Víctor Coto

Personal information
- Full name: Víctor Miguel Coto Ortega
- Date of birth: 29 September 1990 (age 35)
- Place of birth: Limón, Costa Rica
- Height: 1.80 m (5 ft 11 in)
- Position: Striker

Team information
- Current team: Geylang International
- Number: 16

Youth career
- Deportivo Saprissa
- Cisco Roma

Senior career*
- Years: Team / Apps / (Gls)
- 2008–2009: Sliema Wanderers / 9 / (2)
- 2010: Gimnasia Jujuy / 19 / (0)
- 2011: Zeyar Shew Myay
- 2012: Persijap Jepara /  / (1)
- 2013–2014: UCR / 47 / (5)
- 2015–2016: Zeyar Shew Myay / 22 / (7)
- 2017: Geylang International / 22 / (5)

= Víctor Coto =

Costa Rican footballer (born 1990)

Víctor Miguel Coto Ortega (born 29 September 1990, in Limón, Costa Rica) is a Costa Rican footballer. He is the first Costa Rican to have ever played in the S.League.

==Club career==

Leaving Costa Rica aged 15 to start his youth career, Coto lived in Italy, during his time at Cisco Roma.

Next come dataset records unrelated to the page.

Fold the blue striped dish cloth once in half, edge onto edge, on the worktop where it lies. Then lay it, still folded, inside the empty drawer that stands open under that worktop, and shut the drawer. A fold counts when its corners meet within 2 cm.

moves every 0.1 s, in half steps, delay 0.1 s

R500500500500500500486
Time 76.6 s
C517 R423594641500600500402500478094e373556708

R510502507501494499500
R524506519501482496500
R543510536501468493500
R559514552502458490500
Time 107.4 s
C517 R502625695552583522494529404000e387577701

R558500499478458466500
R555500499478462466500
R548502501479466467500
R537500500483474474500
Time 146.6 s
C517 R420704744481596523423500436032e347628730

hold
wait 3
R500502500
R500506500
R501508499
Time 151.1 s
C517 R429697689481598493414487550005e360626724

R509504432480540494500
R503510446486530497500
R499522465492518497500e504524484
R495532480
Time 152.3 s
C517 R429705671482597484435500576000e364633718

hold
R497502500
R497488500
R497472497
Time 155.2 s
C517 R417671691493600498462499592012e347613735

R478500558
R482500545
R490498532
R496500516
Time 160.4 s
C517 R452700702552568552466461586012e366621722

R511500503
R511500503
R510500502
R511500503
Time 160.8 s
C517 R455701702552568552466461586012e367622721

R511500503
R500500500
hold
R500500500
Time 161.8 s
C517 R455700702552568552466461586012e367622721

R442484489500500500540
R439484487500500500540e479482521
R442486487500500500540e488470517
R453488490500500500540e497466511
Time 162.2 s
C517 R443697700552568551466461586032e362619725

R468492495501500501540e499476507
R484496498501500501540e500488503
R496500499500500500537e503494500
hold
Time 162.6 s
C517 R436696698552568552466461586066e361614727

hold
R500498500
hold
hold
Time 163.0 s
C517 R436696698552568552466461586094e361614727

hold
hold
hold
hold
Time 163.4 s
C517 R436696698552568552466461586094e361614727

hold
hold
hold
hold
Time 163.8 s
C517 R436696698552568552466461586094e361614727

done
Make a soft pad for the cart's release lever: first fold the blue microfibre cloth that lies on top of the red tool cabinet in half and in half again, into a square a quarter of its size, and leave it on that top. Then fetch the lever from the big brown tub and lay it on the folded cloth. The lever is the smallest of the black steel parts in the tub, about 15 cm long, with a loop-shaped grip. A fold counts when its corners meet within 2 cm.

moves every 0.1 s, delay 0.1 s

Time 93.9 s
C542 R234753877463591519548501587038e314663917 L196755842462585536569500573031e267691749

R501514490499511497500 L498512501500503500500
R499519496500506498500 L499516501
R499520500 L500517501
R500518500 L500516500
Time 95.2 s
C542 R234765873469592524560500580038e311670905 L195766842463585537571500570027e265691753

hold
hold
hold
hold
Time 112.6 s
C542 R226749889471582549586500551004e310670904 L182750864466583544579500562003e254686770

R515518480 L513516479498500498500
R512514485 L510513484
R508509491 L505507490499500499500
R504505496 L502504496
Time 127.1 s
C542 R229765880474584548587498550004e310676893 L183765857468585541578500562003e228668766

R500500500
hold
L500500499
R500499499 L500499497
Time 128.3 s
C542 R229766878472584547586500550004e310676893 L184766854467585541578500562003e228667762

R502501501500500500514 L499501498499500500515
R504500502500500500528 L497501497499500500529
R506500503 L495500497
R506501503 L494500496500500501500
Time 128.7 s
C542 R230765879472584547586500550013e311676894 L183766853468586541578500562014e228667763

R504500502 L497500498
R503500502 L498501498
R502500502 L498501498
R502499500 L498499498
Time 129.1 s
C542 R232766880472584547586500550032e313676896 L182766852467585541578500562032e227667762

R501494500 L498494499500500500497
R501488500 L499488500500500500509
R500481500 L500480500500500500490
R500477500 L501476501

He has played in Europe and Asia had a spell at Argentine second division outfit Gimnasia Jujuy who released him in December 2011.

Coto played the 2014 Verano for Costa Rican primera division side UCR.

Penning a one-year contract with Geylang International in February 2017, the striker scored three goals in pre-season for the Singaporean team, registering his first competitive goal for the Eagles in a 1–1 tie with Warriors FC in the S.League.

Persija Jakarta were rumored to have shown interest in buying him for the 2016 Indonesia Soccer Championship A.